Im Frühjahr wurden noch rasche Fortschritte angekündigt, jetzt herrscht Stillstand.
Der Rechnungshofbericht zum ORF war eigentlich ein Anlass für SPÖ und ÖVP gewesen, im Frühjahr rasche Reformschritte anzukündigen. Doch derzeit herrscht dem Vernehmen nach bei den Gesprächen zwischen SPÖ und ÖVP über die Novellierung des ORF-Gesetzes praktisch Stillstand. Lediglich eine Einigung bei der Umsetzung der audiovisuellen Medienrichtlinie der EU zeichnet sich vorerst ab. Daneben liegt in den Schubladen der Regierungsparteien ein Initiativantrag zur Streichung der für den ORF kostenintensiven Faxwahl von Mitgliedern des ORF-Publikumsrats. Für die Umsetzung des EU-Beihilfenverfahrens zum ORF, dessen Ende in den nächsten Wochen erwartet wird, hat die Regierung eine Frist von einem Jahr.
Entgegengesetzte Standpunkte
Diametral entgegengesetzte
Standpunkte zwischen SPÖ und ÖVP gibt es indes bei wesentlichen Themen wie
Beschickung, Größe und Aufgabenverteilung der ORF-Gremien, Größe und
personelle Besetzung der ORF-Geschäftsführung, der Frage der Refundierung
der Gebührenbefreiungen, bei ORF-Aufsicht und -Kontrolle durch die
Medienbehörde, der Festlegung der ORF-Gebühren, der Kontrolle des
öffentlich-rechtlichen Auftrags sowie den Werbemöglichkeiten für den ORF.

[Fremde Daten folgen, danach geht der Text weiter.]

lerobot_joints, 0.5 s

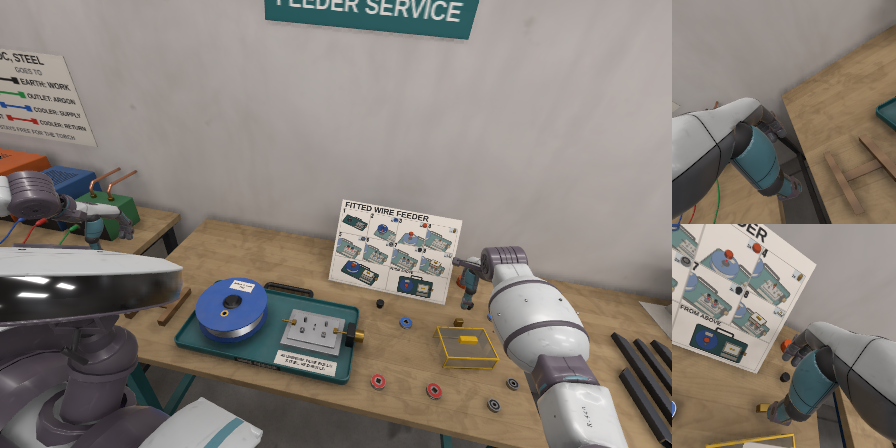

Die SPÖ betreibe die Geschäfte des ORF, heißt es aus der ÖVP. In der SPÖ
glaubt man hingegen, die ÖVP wolle den ORF zugunsten der
Privatrundfunkanbieter beschneiden und die Macht im ORF wieder an sich
reißen. "Man ist in fast alle Punkten auseinander", so ein Beobachter.
Zugeständnisse oder Totalumfaller
So gibt es einen Entwurf
zum neuen ORF-Gesetz aus dem Büro von Medien-Staatssekretär Ostermayer, der
laut ÖVP in enger Abstimmung mit dem Küniglberg erstellt worden sei, und
dazu eine umfangreiche Stellungnahme der ÖVP mit deren Positionen und
vorgeschlagenen Gesetzesformulierungen. In der Tiefe der Sache komme man
freilich nicht voran, war zu hören. Eine Einigung werde es wohl nur dann
geben, wenn es "entweder einige SPÖ-Zugeständnisse oder einen Totalumfaller
der ÖVP gibt".
Ursprünglich hatten es SPÖ und ÖVP recht eilig gehabt mit einem neuen ORF-Gesetz und unter anderem eine Verkleinerung des ORF-Stiftungsrats ohne Oppositionsvertreter geplant. SP-Kanzler Werner Faymann hatte der ORF-Führung die Rute ins Fenster gestellt, SPÖ-ÖVP-Pläne über einen Austausch des ORF-Direktoriums machten die Runde. Nach einem öffentlichen Aufschrei nahm man Druck heraus. Beim Kanzlerfest Anfang Juli meinte Faymann vor einer Runde von Journalisten, dass er wegen wegen der öffentlichen Diskussion und der millionenschweren Abfertigungsansprüche von einer Ablöse der ORF-Geschäftsführung Abstand genommen habe. Außerdem könne er sich eine bessere Berichterstattung als jetzt ohnehin nicht wünschen, so der SPÖ-Chef vor den verblüfften Journalisten. Die Verhandlungen über eine ORF-Gesetzesreform ziehen sich seit damals schleppend dahin.